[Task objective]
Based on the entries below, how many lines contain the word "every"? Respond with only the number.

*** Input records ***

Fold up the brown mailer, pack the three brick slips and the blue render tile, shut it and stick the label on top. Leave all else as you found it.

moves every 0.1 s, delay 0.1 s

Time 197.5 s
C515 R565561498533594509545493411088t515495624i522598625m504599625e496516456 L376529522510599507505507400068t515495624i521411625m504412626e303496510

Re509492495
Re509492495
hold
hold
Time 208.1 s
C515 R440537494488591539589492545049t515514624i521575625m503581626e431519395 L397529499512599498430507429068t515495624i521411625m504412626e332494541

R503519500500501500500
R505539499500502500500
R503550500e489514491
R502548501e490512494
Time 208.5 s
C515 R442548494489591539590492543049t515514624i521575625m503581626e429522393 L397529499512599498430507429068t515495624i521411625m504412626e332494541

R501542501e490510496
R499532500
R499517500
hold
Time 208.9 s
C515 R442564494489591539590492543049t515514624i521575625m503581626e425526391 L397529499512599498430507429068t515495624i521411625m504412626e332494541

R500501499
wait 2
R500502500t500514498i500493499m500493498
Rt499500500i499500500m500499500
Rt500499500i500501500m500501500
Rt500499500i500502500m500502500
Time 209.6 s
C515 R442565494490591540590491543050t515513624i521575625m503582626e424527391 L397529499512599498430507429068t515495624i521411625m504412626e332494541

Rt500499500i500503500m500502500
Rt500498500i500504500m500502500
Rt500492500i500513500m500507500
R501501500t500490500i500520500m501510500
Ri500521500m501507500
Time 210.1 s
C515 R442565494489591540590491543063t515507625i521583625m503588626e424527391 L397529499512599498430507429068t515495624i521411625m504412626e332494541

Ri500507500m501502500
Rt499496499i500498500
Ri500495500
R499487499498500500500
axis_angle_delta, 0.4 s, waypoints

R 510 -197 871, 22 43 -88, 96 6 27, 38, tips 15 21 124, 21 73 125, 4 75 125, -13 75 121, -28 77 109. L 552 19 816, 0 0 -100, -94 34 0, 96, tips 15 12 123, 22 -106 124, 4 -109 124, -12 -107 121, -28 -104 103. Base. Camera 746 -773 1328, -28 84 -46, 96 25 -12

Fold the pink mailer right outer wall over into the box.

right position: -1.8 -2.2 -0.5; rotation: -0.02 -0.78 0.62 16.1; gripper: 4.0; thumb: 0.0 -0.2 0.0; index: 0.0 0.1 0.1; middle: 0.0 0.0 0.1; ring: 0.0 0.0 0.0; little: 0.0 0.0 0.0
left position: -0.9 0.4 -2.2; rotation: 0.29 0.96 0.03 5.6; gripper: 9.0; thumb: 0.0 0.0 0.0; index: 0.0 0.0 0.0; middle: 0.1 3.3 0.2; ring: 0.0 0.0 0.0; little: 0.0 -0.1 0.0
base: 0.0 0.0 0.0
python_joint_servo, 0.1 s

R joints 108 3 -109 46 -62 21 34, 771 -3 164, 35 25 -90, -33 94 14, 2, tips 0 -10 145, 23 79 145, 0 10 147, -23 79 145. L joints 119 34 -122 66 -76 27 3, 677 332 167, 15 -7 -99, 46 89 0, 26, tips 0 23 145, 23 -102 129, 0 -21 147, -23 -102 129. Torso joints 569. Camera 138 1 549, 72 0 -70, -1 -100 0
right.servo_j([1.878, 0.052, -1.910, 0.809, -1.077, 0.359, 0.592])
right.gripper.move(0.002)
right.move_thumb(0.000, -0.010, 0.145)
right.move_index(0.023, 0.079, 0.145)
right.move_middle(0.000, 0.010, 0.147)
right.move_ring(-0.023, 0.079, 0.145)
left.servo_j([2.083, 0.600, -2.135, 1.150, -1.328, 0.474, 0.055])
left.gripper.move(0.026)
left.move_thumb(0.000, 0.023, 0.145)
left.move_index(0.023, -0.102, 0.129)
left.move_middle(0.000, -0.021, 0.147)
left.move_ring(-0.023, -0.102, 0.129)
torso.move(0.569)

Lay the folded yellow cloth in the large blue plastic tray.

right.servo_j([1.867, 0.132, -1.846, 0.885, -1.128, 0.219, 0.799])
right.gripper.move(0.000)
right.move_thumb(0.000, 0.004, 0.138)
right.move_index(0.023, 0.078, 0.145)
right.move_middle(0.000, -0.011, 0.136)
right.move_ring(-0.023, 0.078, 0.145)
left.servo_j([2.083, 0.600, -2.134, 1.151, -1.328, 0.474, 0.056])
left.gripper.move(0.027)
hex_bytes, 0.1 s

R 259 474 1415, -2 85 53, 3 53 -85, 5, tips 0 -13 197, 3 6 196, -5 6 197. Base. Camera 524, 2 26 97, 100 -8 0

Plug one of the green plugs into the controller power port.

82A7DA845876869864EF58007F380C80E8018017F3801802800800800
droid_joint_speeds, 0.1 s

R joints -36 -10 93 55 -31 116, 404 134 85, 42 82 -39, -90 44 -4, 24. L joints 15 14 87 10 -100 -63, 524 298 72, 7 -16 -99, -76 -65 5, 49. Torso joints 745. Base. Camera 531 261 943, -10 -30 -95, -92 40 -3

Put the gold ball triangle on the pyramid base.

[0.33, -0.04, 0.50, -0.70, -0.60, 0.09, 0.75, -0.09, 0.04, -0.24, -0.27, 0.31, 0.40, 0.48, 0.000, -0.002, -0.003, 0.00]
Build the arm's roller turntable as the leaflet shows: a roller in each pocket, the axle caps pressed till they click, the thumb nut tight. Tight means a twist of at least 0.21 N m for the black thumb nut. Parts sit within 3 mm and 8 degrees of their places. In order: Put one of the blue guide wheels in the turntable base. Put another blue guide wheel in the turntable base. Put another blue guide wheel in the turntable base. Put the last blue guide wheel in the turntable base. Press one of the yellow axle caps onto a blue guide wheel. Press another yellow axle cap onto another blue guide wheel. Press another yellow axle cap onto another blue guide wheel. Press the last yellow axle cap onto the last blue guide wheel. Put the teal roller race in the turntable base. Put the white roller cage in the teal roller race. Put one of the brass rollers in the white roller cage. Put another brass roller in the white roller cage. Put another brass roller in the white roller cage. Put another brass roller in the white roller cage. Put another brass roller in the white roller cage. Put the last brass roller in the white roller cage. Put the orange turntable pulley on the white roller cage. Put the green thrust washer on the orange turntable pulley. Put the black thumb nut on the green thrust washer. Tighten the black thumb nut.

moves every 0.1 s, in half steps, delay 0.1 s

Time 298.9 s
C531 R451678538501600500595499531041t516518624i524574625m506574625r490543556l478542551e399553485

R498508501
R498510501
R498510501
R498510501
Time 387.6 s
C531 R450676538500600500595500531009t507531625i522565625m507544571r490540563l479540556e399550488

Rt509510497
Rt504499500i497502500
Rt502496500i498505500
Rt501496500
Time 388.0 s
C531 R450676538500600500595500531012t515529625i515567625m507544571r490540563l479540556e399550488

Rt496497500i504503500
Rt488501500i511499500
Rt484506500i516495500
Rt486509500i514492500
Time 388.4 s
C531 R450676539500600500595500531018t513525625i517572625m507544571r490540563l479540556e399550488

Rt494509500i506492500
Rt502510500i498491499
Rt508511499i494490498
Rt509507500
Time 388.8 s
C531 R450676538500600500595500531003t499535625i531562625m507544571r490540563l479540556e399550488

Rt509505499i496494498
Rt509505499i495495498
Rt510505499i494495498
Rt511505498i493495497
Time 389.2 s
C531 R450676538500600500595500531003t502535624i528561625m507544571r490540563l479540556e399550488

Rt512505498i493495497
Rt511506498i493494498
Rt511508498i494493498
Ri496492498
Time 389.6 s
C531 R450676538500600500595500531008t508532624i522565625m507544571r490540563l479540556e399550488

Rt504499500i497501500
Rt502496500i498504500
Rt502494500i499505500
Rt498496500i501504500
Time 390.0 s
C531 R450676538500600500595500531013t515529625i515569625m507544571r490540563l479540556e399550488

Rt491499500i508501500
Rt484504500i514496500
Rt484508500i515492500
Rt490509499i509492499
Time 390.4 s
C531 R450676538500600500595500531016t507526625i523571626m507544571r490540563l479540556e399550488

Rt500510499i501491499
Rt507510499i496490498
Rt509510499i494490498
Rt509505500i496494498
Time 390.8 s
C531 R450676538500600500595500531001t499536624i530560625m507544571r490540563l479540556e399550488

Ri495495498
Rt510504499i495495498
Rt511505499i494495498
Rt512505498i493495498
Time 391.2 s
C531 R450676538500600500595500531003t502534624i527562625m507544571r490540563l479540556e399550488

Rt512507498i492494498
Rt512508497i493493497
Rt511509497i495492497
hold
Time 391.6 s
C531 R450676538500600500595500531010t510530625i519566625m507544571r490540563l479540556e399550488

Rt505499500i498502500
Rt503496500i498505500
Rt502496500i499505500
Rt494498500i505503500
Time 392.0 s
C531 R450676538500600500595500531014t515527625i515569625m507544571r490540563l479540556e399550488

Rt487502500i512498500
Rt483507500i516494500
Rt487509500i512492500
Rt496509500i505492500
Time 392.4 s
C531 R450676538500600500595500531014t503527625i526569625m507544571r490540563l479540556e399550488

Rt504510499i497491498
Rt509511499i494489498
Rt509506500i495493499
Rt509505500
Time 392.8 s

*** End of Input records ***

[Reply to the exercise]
2